Home Garden

The Best Small Containers for Seeds

A resurgence in home gardening has led to a greater interest in heirloom plant varieties, which retain their traits year after year through careful plant culture and seed saving. When a plant's seeds are properly harvested and stored, the same kind of plant can be grown for multiple seasons by starting it indoors at home from a saved seed or even from a seed shared by a neighbor or collector. Ensuring you have the right container for both growing and storing seeds can hedge against crop losses and help boost plant diversity in your garden.
  1. Seed-Saving Containers

    • The most carefully grown and harvested seed is worthless when it is stored in a shoddy container. The best containers for seed storage serve as a barrier against moisture and should have a tightly fitted lid or closure. Sealable plastic bags usually are too permeable to use on their own, though they work well when used with a second container, such as a plastic box with a snap-on lid. Acrylic tubes with snug lids, such as those intended for coin collecting, also work well for seeds. Glass is unrivaled for keeping out moisture, and though buying new glass jars can be expensive, most households have access to old spice jars, baby food containers or pharmacy dropper bottles that work well after they are washed and thoroughly dried. Storage jars with a rubber gasket that seals tightly when the flip-top is latched down are particularly effective at keeping moisture at bay.

    Storage Considerations

    • Moisture and temperature are the two main adversaries of a seed. So keeping humidity and temperatures low helps to extend the life of many kinds of seeds. Some seeds are naturally short-lived, but even seeds with a relatively short shelf life can germinate successfully after more than one year of proper storage. The trick is ensuring seeds are completely dry before putting them into storage. Otherwise, not even the best container can stop mold from developing and ruining the seeds. Refrigeration helps extend the viability of most seeds, but a cool, dark location indoors, such as a basement or other unheated area of the house, also generally works well. Keeping a silica gel packet in each seed storage container also helps reduce the container's interior moisture level.

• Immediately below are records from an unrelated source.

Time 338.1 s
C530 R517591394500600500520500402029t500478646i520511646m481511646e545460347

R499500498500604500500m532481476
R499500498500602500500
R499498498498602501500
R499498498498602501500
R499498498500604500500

    Seed-Starting Containers

    • Although most seeds sprout just fine when put in any kind of soil, in any kind of container, under any kind of light, those sprouts are unlikely to develop into strong, healthy transplants unless they are started under near-optimum conditions. The container in which seeds are started absolutely makes a difference. The best containers for seed-starting are small, fairly narrow and deeper than they are wide, such as plug trays or individual cell packs. Each cell should be filled with a sterile growing medium, and only one seed should be planted per cell, which eliminates thinning and gives each seedling its own space to grow without competition from nearby roots.

    Home Item Ideas

    • A container that is out of proportion to the size of a seed, such as a large yogurt container or a cut-off milk jug, is a poor choice for starting a seed because its broad surface area dries out quickly as all the moisture sinks to the container's bottom. Instead, use shallow, wide clam-shell plastic boxes, such as those used for salads or berries, single-serving yogurt containers, small plastic cups or foam egg cartons, each with a hole punched in its bottom. Cardboard egg cartons become soggy with watering, and seedling roots tend to grow right into the cardboard. At transplant time, removing the cartons from the plants’ roots will damage the plants; though the cardboard can be transplanted right along with the seedlings, it poses the risk of restricting the plants’ roots as they continue to grow.